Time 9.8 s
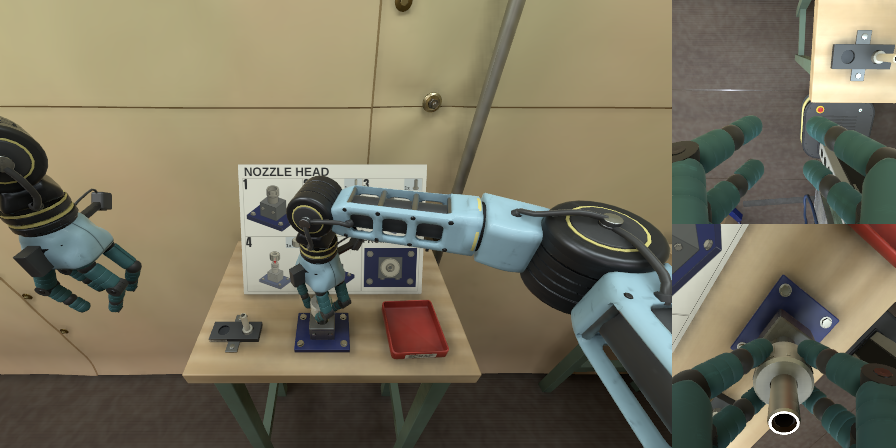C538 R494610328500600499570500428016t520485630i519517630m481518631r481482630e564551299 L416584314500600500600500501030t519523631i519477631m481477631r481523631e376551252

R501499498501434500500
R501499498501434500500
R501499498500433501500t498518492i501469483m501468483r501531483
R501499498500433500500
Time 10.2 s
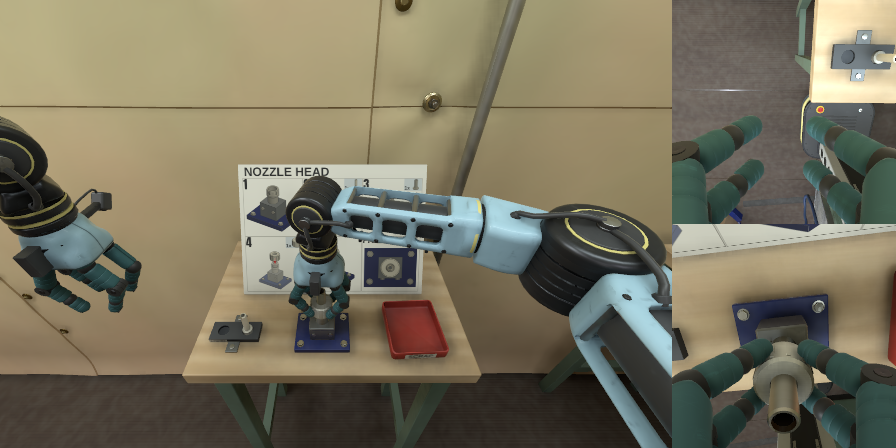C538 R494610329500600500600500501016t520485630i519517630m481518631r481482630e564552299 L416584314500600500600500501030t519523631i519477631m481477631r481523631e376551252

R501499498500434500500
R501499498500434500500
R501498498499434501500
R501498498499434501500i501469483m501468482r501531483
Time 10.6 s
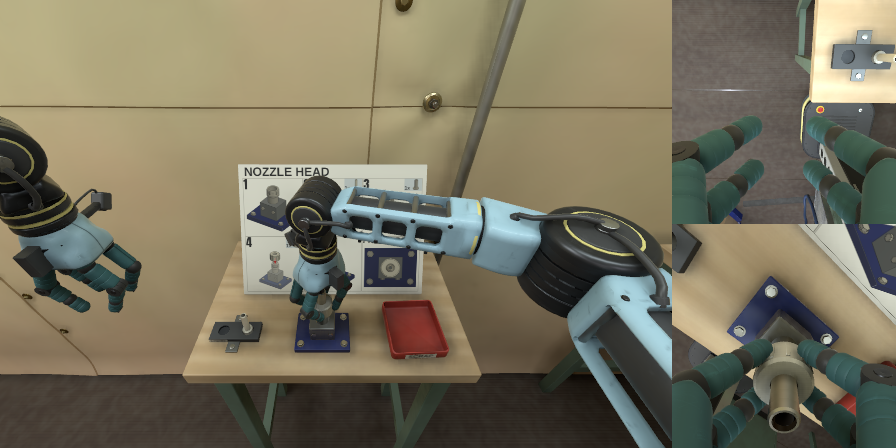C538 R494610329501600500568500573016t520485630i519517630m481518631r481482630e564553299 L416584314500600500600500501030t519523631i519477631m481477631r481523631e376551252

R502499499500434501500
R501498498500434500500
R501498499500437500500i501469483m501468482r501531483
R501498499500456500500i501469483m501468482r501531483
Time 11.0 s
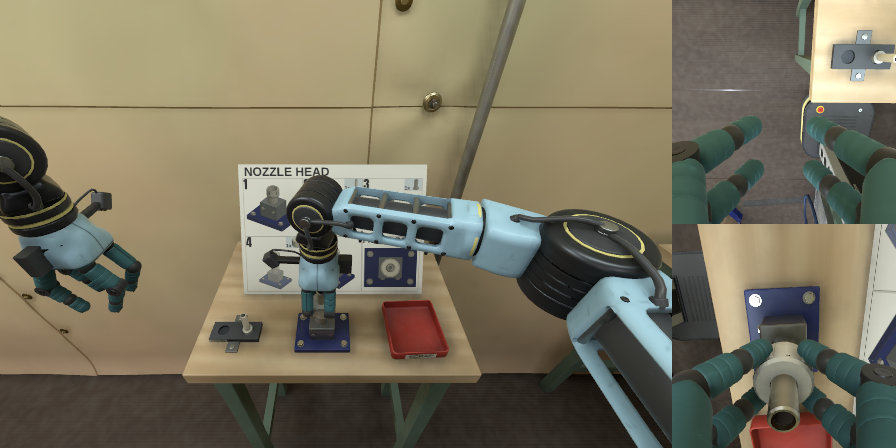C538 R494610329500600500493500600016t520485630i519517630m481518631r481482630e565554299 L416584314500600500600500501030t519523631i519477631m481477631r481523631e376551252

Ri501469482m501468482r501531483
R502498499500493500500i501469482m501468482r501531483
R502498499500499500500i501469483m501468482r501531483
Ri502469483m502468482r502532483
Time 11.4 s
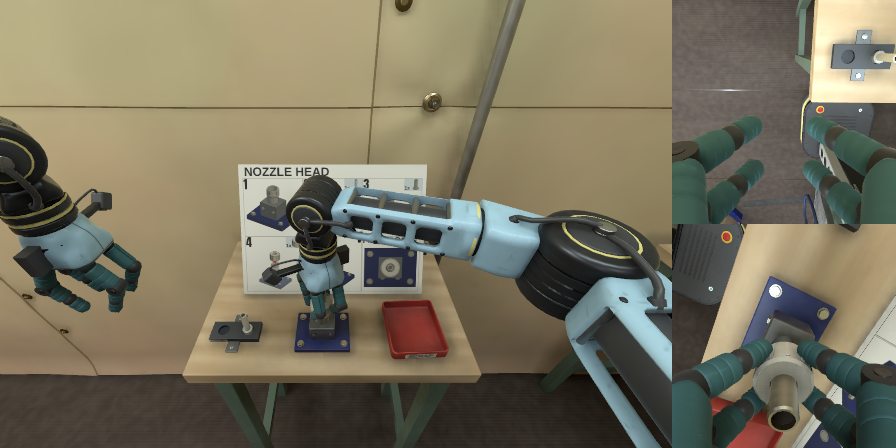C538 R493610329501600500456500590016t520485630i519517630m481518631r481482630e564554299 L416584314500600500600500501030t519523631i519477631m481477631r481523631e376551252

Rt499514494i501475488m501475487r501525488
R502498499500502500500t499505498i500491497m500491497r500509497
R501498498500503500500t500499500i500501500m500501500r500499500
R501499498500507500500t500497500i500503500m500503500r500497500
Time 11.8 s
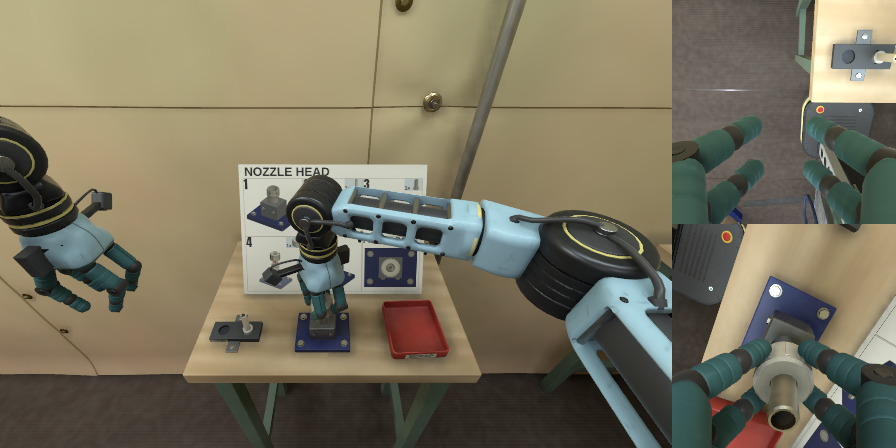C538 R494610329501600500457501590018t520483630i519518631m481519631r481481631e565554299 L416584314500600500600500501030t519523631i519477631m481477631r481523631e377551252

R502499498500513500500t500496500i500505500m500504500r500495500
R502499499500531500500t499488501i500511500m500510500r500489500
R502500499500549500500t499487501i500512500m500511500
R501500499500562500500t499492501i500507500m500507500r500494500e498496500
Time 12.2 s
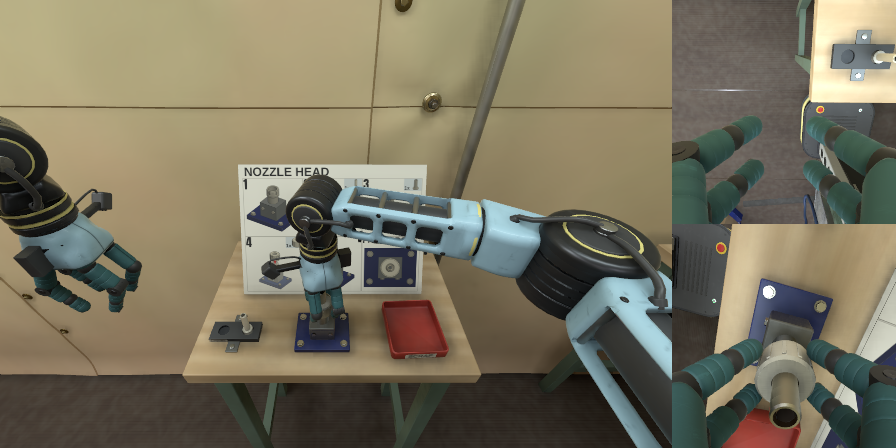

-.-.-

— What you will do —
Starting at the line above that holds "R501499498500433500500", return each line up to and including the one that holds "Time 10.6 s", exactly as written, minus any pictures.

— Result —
R501499498500433500500
Time 10.2 s
C538 R494610329500600500600500501016t520485630i519517630m481518631r481482630e564552299 L416584314500600500600500501030t519523631i519477631m481477631r481523631e376551252

R501499498500434500500
R501499498500434500500
R501498498499434501500
R501498498499434501500i501469483m501468482r501531483
Time 10.6 s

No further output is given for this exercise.